In contrast, tenor sax player Devin Foster is firmly set on pursuing advanced studies in jazz. He is enrolling at UNT in the fall. For him, the Jazz Program has been both a learning and affirming activity. “I always wanted to play jazz. My father is a Saxophonist himself. I think jazz lets me be free and express my emotions, plus it gives me the chance to be weird and quirky.” Like Noah, Devin has been in jazz bands through school and All State for all of High School. “But the groups [in GDYO’s Jazz Program] feel more professional.” He says. “I think I am learning a lot about the music and what it will take to play on a career basis.”

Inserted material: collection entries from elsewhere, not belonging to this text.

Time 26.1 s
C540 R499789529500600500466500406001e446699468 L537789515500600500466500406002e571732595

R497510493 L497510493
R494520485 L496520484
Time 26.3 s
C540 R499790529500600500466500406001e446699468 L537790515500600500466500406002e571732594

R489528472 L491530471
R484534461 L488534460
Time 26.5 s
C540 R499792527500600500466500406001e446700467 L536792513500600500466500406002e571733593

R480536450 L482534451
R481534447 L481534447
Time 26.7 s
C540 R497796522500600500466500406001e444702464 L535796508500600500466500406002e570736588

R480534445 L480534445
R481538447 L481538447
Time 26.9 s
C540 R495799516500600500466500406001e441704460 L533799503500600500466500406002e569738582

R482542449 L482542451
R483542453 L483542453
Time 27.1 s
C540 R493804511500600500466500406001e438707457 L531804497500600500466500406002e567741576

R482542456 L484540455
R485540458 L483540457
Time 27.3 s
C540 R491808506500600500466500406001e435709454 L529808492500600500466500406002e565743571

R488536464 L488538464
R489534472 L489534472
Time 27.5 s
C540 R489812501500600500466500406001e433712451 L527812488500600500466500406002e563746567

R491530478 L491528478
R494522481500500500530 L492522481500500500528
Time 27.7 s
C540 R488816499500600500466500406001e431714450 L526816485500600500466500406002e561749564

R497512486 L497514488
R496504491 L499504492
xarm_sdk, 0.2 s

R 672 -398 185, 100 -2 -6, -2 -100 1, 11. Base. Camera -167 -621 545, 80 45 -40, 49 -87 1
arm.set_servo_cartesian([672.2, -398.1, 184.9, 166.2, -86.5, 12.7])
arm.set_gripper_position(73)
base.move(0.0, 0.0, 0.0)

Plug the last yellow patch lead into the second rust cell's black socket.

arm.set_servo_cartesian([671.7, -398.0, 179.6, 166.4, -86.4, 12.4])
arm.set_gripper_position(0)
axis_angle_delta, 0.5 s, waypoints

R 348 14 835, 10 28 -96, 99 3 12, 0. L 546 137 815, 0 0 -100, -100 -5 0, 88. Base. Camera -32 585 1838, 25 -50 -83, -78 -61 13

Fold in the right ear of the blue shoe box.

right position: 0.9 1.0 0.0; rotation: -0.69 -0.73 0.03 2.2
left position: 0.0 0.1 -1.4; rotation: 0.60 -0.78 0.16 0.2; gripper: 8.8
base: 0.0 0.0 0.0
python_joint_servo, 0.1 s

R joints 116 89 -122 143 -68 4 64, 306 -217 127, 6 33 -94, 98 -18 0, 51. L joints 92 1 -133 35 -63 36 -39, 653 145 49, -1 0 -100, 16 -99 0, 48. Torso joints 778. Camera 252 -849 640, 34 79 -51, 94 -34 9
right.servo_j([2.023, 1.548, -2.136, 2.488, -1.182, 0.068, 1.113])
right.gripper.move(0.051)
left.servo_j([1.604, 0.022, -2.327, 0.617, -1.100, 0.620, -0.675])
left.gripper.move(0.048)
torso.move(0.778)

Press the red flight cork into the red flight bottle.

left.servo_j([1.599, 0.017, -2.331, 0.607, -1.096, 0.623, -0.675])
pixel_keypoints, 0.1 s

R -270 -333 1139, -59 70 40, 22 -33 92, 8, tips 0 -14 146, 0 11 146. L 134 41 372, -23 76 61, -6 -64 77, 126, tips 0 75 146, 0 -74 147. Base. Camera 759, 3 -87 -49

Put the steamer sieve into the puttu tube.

As the directors settle back into the interview, Kris Berg comments on how great a boon working within the GDYO umbrella has been for the young Jazz Program, not so much for exposure to great musicians (“Most of the jazz performers are already specialized by high school. We don’t see a lot of classical performers cross over,” explains Fraile). The major advantage so far has been in the organization. “All we have to do is show up and teach jazz. Everything else, from rosters to set up are done for us by our Manager, Ashley Cox,” says Berg.
He also points to the advantage that being a part of GDYO affords in terms of fund raising. “We are playing a few pieces at the TACA kick off luncheon later this week. It’s great that the Program already will have its name out there. And both the Board and the patrons of the GDYO are completely behind the program.”
And for the future of the Jazz Program? Not only is the hope to expand the Orchestra and combos through auditions. “I hope that all the ensembles in the program are innovative,” says Kris Berg, before heading off to start the rehearsal for the Big Band. “I already compose pieces for the group and hope to introduce at least one new one a year. But I’d love to see a new piece commissioned yearly form some of the great jazz composers that are out there today. In addition, we’re working to bring jazz greats, like [trumpeter] Sean Jones and Australian James Morrison, to play with the Orchestra at our concerts.”
With that, he transitions from cheerleader to bandleader. Working each line of the horns (and the small rhythm section, he crafts the complex meshwork of an arrangement of Pat Metheny’s “Every Summer Night.” At last, the pieces (sans drummer—Aaron has called in sick) fit together and the Big Band sails in a rich and melodious tone, joy and exuberance pouring out of every instrument.
» The first season for the GDYO Jazz Program has ended; and the final GDYO concert is 7:30 p.m. Sunday, May 19 at the Meyerson Symphony Center. It features guest artists, the Plano Civic Chorus and soprano Rainelle Krause, on a program that includes Poulenc’s Gloria.